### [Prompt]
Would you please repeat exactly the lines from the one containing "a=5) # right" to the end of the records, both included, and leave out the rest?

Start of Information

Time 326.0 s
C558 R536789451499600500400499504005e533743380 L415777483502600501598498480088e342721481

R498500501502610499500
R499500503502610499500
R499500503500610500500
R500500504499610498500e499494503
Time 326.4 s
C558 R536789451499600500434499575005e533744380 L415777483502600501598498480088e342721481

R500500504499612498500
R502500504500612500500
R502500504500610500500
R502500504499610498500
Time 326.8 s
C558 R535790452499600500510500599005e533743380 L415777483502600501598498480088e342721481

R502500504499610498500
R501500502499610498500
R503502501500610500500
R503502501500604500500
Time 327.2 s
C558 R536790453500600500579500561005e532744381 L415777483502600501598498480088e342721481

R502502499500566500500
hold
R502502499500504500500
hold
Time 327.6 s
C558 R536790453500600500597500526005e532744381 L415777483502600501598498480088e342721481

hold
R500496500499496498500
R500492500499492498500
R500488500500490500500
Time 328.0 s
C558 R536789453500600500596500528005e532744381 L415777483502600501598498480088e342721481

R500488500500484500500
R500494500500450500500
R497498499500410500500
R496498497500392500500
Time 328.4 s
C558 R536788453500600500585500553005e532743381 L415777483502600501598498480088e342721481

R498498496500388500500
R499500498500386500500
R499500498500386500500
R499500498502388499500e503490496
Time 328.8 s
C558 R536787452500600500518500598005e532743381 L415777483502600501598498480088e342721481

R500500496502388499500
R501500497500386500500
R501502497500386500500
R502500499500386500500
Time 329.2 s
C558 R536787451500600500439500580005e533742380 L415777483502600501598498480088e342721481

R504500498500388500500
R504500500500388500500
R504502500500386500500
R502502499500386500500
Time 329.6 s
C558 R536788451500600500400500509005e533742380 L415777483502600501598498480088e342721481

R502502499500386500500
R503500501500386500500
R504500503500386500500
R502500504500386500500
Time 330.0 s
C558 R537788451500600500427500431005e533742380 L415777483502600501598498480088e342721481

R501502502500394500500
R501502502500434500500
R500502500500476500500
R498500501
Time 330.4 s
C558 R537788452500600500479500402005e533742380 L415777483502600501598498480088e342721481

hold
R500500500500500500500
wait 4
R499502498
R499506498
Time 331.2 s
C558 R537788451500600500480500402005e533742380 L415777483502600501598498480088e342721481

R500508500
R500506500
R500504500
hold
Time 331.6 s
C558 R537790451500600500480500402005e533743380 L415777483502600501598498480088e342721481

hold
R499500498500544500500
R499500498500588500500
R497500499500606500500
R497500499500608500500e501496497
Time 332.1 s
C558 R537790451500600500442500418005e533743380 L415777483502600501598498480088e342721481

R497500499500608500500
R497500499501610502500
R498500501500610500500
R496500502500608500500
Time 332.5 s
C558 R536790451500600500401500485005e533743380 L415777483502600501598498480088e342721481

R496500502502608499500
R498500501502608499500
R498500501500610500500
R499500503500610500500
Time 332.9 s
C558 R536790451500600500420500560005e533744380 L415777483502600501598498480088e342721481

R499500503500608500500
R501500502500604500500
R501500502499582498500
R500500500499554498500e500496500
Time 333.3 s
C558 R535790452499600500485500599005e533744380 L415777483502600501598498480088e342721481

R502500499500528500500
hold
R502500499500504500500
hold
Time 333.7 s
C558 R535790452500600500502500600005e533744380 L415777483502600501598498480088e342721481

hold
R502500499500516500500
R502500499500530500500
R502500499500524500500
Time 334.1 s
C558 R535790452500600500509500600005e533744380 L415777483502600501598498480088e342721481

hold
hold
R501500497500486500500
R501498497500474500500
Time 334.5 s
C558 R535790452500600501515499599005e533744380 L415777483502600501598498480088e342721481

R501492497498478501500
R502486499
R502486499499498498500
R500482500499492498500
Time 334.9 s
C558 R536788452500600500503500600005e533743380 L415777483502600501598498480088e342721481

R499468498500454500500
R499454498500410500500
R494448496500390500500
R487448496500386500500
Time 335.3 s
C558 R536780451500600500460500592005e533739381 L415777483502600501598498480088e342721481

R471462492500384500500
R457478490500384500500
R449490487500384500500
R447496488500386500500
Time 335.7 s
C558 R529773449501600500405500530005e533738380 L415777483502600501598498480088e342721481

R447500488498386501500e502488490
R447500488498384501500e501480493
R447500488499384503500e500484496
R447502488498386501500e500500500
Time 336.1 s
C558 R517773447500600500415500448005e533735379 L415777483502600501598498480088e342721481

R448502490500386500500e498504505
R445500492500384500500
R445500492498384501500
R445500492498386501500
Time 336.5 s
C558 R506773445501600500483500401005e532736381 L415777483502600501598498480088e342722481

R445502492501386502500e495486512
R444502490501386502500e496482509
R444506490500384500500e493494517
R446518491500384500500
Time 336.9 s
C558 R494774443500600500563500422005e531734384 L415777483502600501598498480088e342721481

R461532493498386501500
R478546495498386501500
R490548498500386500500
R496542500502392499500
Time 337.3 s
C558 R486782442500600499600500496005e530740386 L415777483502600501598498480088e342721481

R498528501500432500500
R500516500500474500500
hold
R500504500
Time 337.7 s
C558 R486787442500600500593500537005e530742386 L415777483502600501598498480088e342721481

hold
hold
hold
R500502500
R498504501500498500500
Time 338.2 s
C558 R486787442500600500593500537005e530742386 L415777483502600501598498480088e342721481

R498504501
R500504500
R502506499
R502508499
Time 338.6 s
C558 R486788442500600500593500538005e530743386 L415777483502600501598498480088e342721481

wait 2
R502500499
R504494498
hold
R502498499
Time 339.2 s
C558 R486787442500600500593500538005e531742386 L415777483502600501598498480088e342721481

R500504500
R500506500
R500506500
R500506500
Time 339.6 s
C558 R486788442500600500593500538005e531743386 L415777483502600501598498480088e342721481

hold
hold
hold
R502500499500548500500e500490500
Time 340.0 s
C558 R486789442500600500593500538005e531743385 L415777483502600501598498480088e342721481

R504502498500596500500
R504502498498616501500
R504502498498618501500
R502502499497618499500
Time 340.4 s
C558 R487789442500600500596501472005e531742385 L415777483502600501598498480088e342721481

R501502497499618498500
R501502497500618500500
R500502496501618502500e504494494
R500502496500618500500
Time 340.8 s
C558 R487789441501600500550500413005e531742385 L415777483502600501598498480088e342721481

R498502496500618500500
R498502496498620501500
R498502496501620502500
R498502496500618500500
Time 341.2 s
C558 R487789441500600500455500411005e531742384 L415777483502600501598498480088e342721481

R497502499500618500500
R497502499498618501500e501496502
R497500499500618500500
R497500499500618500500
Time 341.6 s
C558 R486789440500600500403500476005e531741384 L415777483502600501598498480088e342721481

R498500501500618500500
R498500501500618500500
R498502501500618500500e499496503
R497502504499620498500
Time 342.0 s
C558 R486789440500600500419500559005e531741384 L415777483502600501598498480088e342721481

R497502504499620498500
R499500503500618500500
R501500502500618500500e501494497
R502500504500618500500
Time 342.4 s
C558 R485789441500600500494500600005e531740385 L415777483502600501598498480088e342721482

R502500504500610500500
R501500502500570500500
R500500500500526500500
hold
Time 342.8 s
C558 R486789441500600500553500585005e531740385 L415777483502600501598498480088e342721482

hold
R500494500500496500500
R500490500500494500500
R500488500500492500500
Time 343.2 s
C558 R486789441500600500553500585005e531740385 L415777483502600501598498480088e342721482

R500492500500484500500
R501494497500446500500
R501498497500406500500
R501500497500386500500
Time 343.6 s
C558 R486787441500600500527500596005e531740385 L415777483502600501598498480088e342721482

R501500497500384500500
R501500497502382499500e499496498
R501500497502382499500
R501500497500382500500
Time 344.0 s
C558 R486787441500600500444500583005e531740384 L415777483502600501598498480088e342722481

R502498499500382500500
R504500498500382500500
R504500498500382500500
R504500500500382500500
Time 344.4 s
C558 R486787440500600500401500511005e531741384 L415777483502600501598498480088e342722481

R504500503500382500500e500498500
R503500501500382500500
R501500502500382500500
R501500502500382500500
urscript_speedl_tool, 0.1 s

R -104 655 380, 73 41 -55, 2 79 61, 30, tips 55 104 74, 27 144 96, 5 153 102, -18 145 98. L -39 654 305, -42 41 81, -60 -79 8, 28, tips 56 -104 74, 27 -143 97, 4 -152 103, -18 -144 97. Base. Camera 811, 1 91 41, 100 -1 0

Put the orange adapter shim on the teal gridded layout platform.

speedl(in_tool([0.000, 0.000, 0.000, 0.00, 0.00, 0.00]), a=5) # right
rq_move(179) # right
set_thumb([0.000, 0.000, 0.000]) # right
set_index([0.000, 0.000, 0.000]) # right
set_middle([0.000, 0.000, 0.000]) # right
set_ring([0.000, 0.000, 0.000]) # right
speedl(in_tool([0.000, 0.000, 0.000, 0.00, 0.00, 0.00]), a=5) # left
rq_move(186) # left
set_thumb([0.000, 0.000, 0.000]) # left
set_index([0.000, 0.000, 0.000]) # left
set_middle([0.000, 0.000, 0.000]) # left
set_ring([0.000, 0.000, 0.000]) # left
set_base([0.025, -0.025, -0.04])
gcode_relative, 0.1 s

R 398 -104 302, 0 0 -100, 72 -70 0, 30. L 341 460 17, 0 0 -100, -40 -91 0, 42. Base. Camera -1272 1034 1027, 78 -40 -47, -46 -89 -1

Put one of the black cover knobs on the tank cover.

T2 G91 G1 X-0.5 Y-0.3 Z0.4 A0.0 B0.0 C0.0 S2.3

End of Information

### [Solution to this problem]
speedl(in_tool([0.000, 0.000, 0.000, 0.00, 0.00, 0.00]), a=5) # right
rq_move(179) # right
set_thumb([0.000, 0.000, 0.000]) # right
set_index([0.000, 0.000, 0.000]) # right
set_middle([0.000, 0.000, 0.000]) # right
set_ring([0.000, 0.000, 0.000]) # right
speedl(in_tool([0.000, 0.000, 0.000, 0.00, 0.00, 0.00]), a=5) # left
rq_move(186) # left
set_thumb([0.000, 0.000, 0.000]) # left
set_index([0.000, 0.000, 0.000]) # left
set_middle([0.000, 0.000, 0.000]) # left
set_ring([0.000, 0.000, 0.000]) # left
set_base([0.025, -0.025, -0.04])
gcode_relative, 0.1 s

R 398 -104 302, 0 0 -100, 72 -70 0, 30. L 341 460 17, 0 0 -100, -40 -91 0, 42. Base. Camera -1272 1034 1027, 78 -40 -47, -46 -89 -1

Put one of the black cover knobs on the tank cover.

T2 G91 G1 X-0.5 Y-0.3 Z0.4 A0.0 B0.0 C0.0 S2.3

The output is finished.